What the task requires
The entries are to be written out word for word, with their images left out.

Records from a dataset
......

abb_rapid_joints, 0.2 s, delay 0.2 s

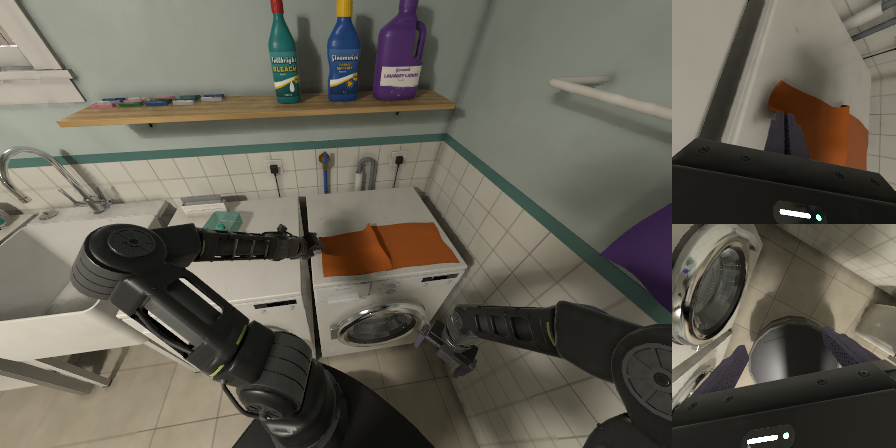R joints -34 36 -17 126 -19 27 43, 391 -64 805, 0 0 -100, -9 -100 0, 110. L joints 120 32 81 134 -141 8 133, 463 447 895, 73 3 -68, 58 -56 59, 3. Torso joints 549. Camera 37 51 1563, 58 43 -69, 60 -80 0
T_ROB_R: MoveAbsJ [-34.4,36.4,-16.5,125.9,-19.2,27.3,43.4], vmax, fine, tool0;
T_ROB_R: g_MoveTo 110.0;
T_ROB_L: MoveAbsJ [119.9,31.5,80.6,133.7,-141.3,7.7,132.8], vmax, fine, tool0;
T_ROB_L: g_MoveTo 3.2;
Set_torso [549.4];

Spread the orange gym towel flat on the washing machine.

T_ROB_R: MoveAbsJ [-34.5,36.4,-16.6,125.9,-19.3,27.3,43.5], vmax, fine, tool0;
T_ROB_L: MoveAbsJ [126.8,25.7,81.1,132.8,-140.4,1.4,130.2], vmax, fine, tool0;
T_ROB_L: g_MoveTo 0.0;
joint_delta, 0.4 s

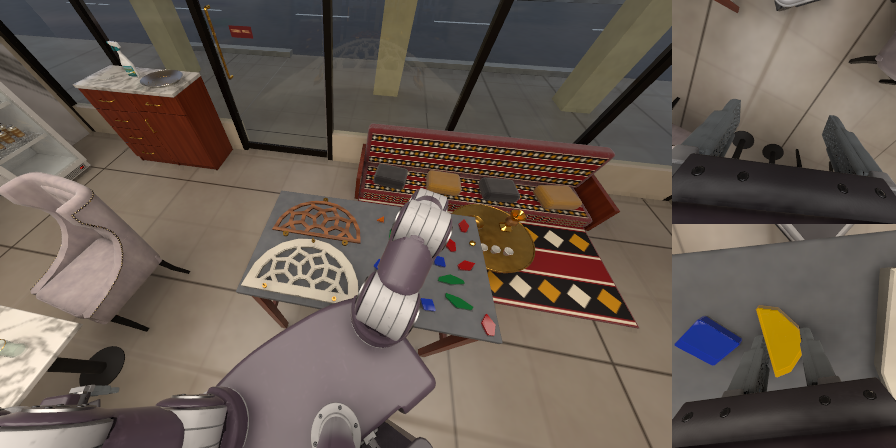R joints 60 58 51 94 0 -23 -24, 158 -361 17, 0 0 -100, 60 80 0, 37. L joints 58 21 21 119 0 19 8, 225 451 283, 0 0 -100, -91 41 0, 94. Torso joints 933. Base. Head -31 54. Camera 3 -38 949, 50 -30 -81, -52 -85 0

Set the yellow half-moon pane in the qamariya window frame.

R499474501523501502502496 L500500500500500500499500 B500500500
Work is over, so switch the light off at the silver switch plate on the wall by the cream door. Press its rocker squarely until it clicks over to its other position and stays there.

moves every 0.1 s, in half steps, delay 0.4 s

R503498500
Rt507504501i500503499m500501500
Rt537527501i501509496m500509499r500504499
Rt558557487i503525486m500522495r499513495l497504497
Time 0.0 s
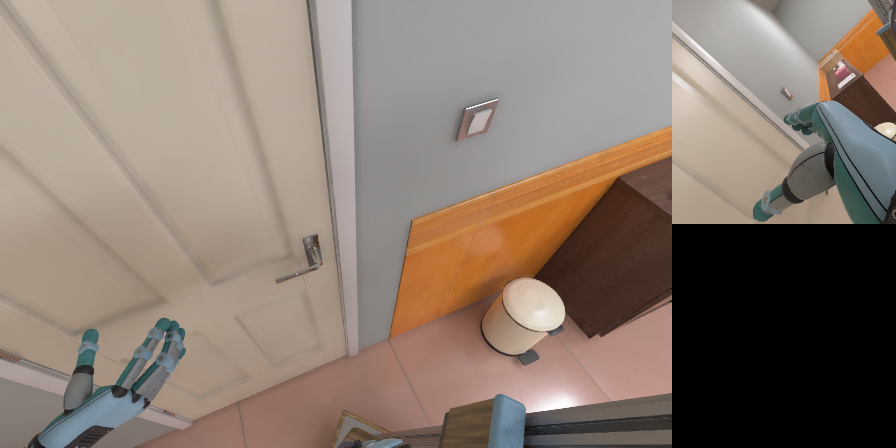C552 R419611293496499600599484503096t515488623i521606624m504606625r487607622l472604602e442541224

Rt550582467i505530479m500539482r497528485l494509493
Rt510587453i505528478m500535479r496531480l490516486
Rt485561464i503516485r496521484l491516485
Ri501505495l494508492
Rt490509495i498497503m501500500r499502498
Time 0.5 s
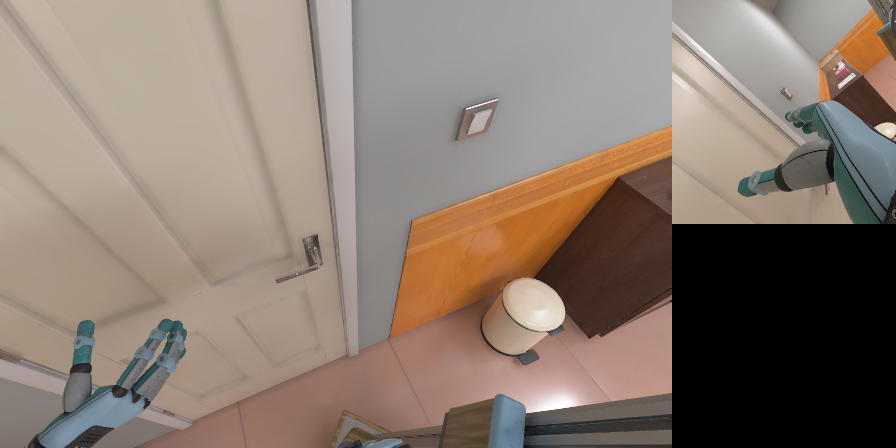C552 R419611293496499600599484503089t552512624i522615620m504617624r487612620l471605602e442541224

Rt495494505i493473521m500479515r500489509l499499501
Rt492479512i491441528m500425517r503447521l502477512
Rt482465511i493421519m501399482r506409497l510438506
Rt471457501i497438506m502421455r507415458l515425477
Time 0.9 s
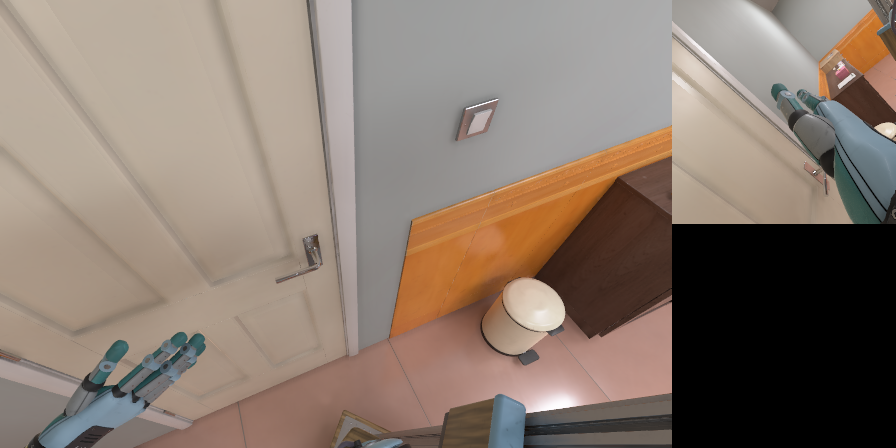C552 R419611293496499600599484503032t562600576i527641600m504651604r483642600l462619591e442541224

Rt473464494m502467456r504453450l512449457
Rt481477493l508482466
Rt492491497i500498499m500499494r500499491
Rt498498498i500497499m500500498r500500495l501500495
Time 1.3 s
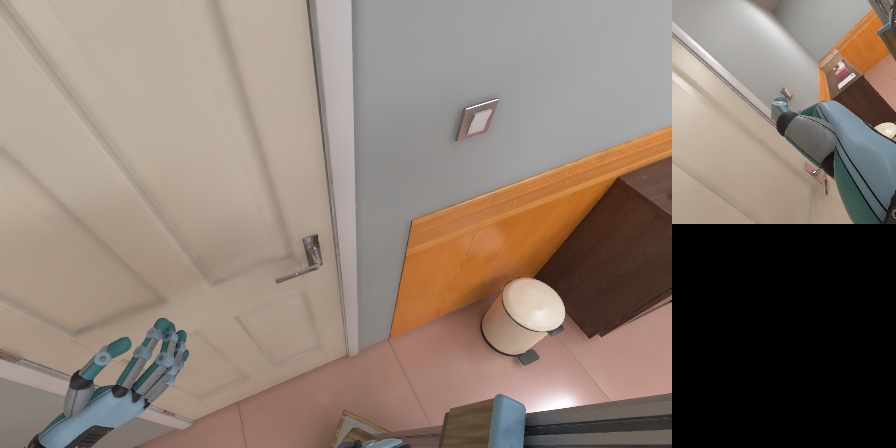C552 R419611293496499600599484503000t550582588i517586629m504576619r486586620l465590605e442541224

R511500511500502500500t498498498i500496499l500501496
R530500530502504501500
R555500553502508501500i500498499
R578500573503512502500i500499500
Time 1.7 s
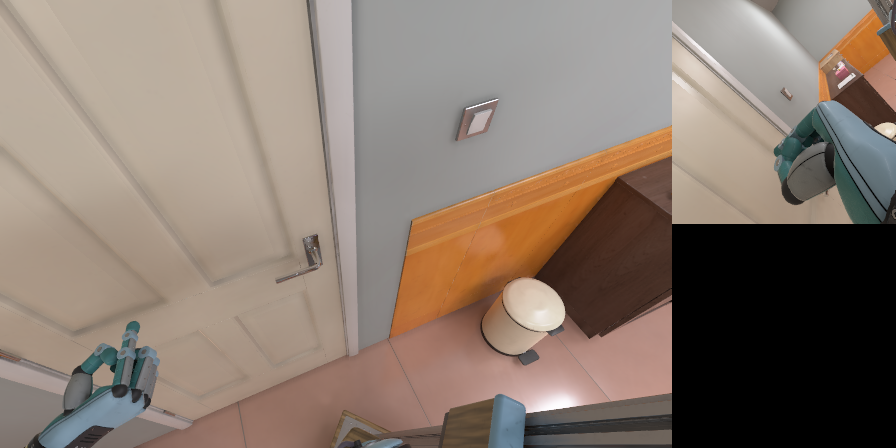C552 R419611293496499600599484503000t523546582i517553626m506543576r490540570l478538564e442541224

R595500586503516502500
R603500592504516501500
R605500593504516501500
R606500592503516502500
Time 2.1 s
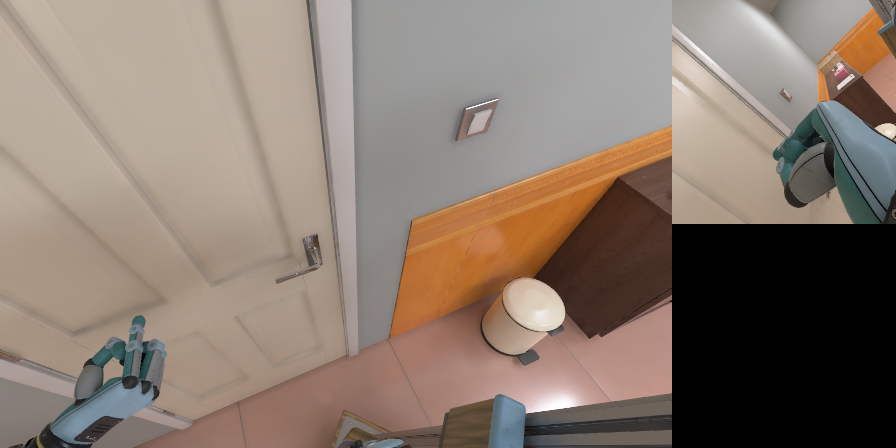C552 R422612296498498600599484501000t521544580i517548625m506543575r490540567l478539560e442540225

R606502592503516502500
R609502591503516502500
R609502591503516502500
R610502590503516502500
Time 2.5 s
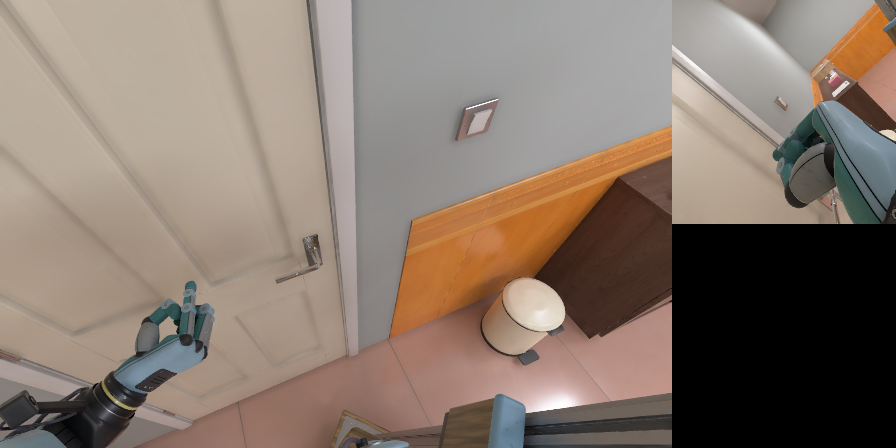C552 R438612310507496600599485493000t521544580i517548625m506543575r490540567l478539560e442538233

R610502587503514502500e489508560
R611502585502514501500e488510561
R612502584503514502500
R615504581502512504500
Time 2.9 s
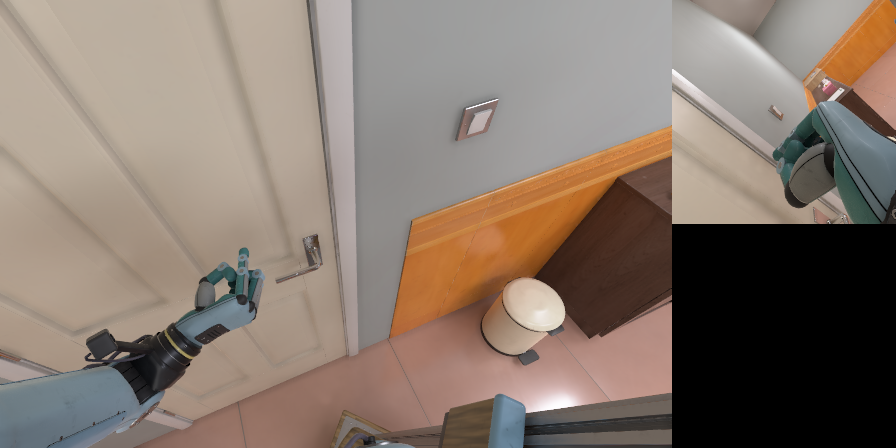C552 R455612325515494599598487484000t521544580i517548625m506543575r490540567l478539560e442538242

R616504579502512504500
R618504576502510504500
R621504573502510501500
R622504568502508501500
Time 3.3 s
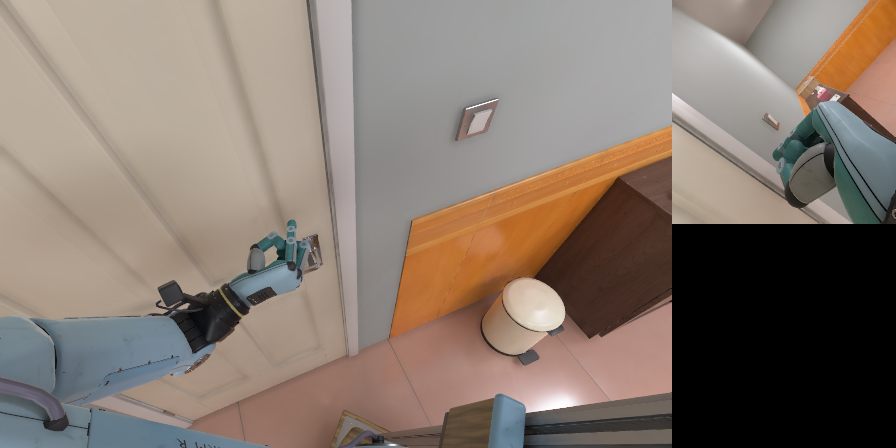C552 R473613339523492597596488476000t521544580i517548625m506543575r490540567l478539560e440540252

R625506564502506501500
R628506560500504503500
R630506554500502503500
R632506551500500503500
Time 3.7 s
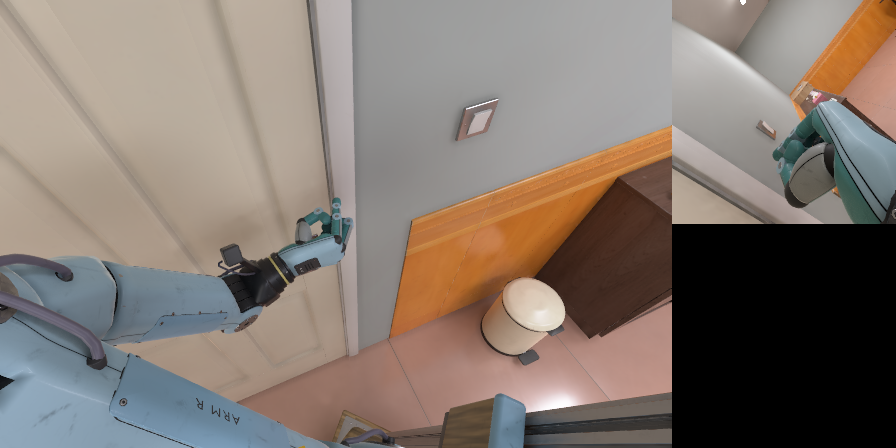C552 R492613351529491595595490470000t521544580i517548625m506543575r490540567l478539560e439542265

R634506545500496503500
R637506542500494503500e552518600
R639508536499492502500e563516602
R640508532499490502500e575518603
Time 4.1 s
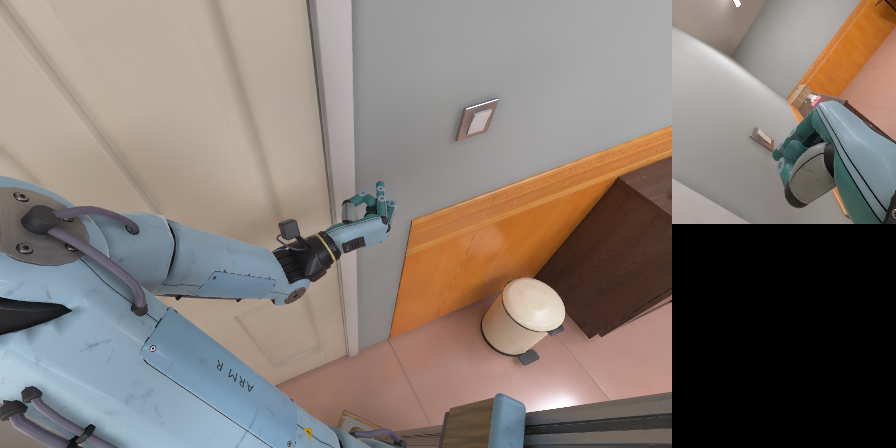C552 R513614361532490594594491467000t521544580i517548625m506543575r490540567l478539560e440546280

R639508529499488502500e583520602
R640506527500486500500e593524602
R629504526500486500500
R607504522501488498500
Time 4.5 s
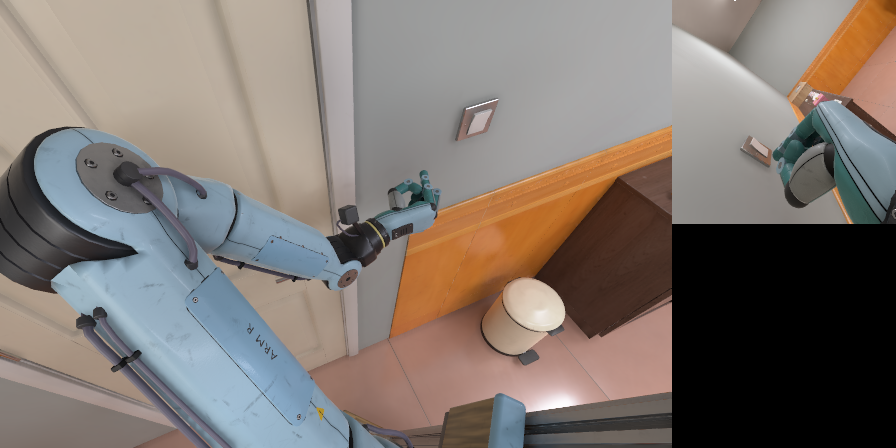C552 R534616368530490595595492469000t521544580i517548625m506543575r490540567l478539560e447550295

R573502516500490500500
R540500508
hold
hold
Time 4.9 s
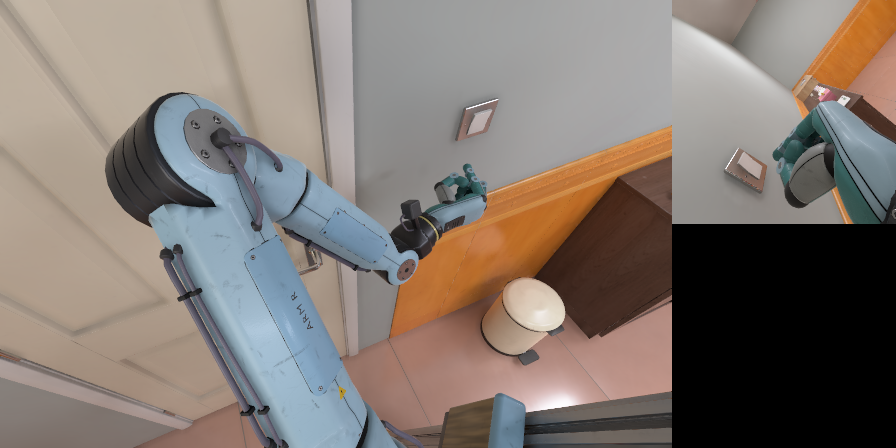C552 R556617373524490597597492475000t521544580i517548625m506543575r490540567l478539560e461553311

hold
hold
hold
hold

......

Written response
abb_rapid_joints, 0.2 s, delay 0.2 s

R joints -34 36 -17 126 -19 27 43, 391 -64 805, 0 0 -100, -9 -100 0, 110. L joints 120 32 81 134 -141 8 133, 463 447 895, 73 3 -68, 58 -56 59, 3. Torso joints 549. Camera 37 51 1563, 58 43 -69, 60 -80 0
T_ROB_R: MoveAbsJ [-34.4,36.4,-16.5,125.9,-19.2,27.3,43.4], vmax, fine, tool0;
T_ROB_R: g_MoveTo 110.0;
T_ROB_L: MoveAbsJ [119.9,31.5,80.6,133.7,-141.3,7.7,132.8], vmax, fine, tool0;
T_ROB_L: g_MoveTo 3.2;
Set_torso [549.4];

Spread the orange gym towel flat on the washing machine.

T_ROB_R: MoveAbsJ [-34.5,36.4,-16.6,125.9,-19.3,27.3,43.5], vmax, fine, tool0;
T_ROB_L: MoveAbsJ [126.8,25.7,81.1,132.8,-140.4,1.4,130.2], vmax, fine, tool0;
T_ROB_L: g_MoveTo 0.0;
joint_delta, 0.4 s

R joints 60 58 51 94 0 -23 -24, 158 -361 17, 0 0 -100, 60 80 0, 37. L joints 58 21 21 119 0 19 8, 225 451 283, 0 0 -100, -91 41 0, 94. Torso joints 933. Base. Head -31 54. Camera 3 -38 949, 50 -30 -81, -52 -85 0

Set the yellow half-moon pane in the qamariya window frame.

R499474501523501502502496 L500500500500500500499500 B500500500
Work is over, so switch the light off at the silver switch plate on the wall by the cream door. Press its rocker squarely until it clicks over to its other position and stays there.

moves every 0.1 s, in half steps, delay 0.4 s

R503498500
Rt507504501i500503499m500501500
Rt537527501i501509496m500509499r500504499
Rt558557487i503525486m500522495r499513495l497504497
Time 0.0 s
C552 R419611293496499600599484503096t515488623i521606624m504606625r487607622l472604602e442541224

Rt550582467i505530479m500539482r497528485l494509493
Rt510587453i505528478m500535479r496531480l490516486
Rt485561464i503516485r496521484l491516485
Ri501505495l494508492
Rt490509495i498497503m501500500r499502498
Time 0.5 s
C552 R419611293496499600599484503089t552512624i522615620m504617624r487612620l471605602e442541224

Rt495494505i493473521m500479515r500489509l499499501
Rt492479512i491441528m500425517r503447521l502477512
Rt482465511i493421519m501399482r506409497l510438506
Rt471457501i497438506m502421455r507415458l515425477
Time 0.9 s
C552 R419611293496499600599484503032t562600576i527641600m504651604r483642600l462619591e442541224

Rt473464494m502467456r504453450l512449457
Rt481477493l508482466
Rt492491497i500498499m500499494r500499491
Rt498498498i500497499m500500498r500500495l501500495
Time 1.3 s
C552 R419611293496499600599484503000t550582588i517586629m504576619r486586620l465590605e442541224

R511500511500502500500t498498498i500496499l500501496
R530500530502504501500
R555500553502508501500i500498499
R578500573503512502500i500499500
Time 1.7 s
C552 R419611293496499600599484503000t523546582i517553626m506543576r490540570l478538564e442541224

R595500586503516502500
R603500592504516501500
R605500593504516501500
R606500592503516502500
Time 2.1 s
C552 R422612296498498600599484501000t521544580i517548625m506543575r490540567l478539560e442540225

R606502592503516502500
R609502591503516502500
R609502591503516502500
R610502590503516502500
Time 2.5 s
C552 R438612310507496600599485493000t521544580i517548625m506543575r490540567l478539560e442538233

R610502587503514502500e489508560
R611502585502514501500e488510561
R612502584503514502500
R615504581502512504500
Time 2.9 s
C552 R455612325515494599598487484000t521544580i517548625m506543575r490540567l478539560e442538242

R616504579502512504500
R618504576502510504500
R621504573502510501500
R622504568502508501500
Time 3.3 s
C552 R473613339523492597596488476000t521544580i517548625m506543575r490540567l478539560e440540252

R625506564502506501500
R628506560500504503500
R630506554500502503500
R632506551500500503500
Time 3.7 s
C552 R492613351529491595595490470000t521544580i517548625m506543575r490540567l478539560e439542265

R634506545500496503500
R637506542500494503500e552518600
R639508536499492502500e563516602
R640508532499490502500e575518603
Time 4.1 s
C552 R513614361532490594594491467000t521544580i517548625m506543575r490540567l478539560e440546280

R639508529499488502500e583520602
R640506527500486500500e593524602
R629504526500486500500
R607504522501488498500
Time 4.5 s
C552 R534616368530490595595492469000t521544580i517548625m506543575r490540567l478539560e447550295

R573502516500490500500
R540500508
hold
hold
Time 4.9 s
C552 R556617373524490597597492475000t521544580i517548625m506543575r490540567l478539560e461553311

hold
hold
hold
hold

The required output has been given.